Et c’est un collaborateur du réalisateur qui lui a répondu (email dont nous avons également pu obtenir une copie). « J’aurais tellement aimé être en contact direct avec mon DRH en personne car aucun de mes collègues du service client ne l’a jamais vu », regrette Emilie.
Plusieurs systèmes mis en place pour soutenir le personnel

Contactée par nos soins, La Poste assure prendre en compte l’inconfort de son personnel.
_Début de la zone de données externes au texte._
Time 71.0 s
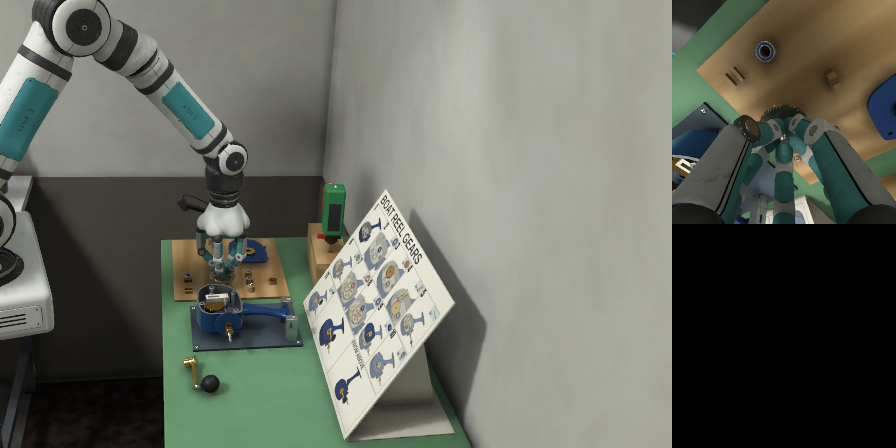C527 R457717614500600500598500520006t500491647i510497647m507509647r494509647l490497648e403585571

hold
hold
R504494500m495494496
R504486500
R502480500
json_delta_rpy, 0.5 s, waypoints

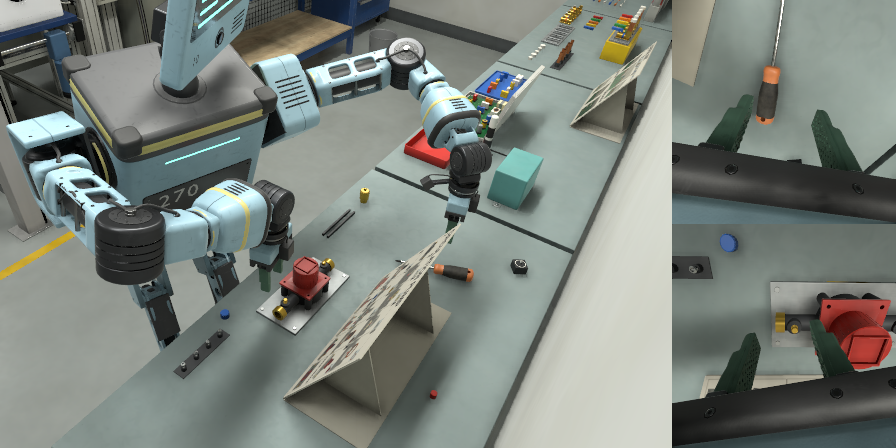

  [Il existe] des services de santé présents sur tout le territoire (plus de 100 médecins du travail, 120 infirmiers en médecine du travail et plus de 100 auxiliaires de santé au travail), un réseau de 200 travailleurs sociaux, un dispositif interne « d'accompagnement des postiers », mis en place en 2012, permettant de signaler par mail une situation individuelle pouvant poser problème afin d'obtenir en retour les conseils nécessaires ou encore un dispositif d'écoute et de soutien psychologique par téléphone, mis en place en 2014, qui permet à tout postier de faites appel à un psychologue externe 24h/24 et 7j/7 dans un cadre anonyme et confidentiel.
  La poste

Ce sont “plusieurs dispositifs prévus pour que chacun puisse trouver le soutien nécessaire au sein de l’entreprise en cas de difficulté”, selon La Poste.